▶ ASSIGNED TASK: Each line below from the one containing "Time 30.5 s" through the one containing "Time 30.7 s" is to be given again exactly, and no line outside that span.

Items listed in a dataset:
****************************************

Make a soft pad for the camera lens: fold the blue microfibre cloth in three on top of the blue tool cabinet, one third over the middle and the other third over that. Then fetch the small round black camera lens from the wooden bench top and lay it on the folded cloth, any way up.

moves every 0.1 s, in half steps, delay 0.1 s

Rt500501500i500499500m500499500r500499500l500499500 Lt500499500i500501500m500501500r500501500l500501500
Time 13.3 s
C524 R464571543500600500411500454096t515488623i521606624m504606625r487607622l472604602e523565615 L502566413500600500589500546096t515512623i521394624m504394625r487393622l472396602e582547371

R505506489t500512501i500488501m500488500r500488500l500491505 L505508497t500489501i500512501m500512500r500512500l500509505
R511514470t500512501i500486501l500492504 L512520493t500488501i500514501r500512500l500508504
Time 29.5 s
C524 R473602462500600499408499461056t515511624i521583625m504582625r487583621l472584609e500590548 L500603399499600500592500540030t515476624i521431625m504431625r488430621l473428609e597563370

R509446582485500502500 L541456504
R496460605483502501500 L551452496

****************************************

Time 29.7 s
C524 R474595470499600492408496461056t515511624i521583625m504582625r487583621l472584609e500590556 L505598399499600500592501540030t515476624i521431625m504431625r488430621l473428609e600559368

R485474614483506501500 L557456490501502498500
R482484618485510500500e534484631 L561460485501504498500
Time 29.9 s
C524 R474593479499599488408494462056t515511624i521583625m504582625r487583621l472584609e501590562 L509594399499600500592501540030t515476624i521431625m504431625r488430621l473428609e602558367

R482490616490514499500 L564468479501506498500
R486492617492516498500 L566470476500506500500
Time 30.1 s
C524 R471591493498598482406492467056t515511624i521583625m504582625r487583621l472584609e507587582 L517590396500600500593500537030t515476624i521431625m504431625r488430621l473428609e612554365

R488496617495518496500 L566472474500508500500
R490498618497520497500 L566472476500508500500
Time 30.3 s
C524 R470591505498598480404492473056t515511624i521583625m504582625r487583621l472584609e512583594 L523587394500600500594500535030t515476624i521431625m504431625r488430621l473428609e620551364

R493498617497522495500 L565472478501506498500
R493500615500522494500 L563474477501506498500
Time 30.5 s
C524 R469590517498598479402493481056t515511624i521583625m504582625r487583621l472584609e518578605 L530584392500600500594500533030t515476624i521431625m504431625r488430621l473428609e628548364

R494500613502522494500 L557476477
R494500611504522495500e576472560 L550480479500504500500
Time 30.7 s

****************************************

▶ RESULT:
Time 30.5 s
C524 R469590517498598479402493481056t515511624i521583625m504582625r487583621l472584609e518578605 L530584392500600500594500533030t515476624i521431625m504431625r488430621l473428609e628548364

R494500613502522494500 L557476477
R494500611504522495500e576472560 L550480479500504500500
Time 30.7 s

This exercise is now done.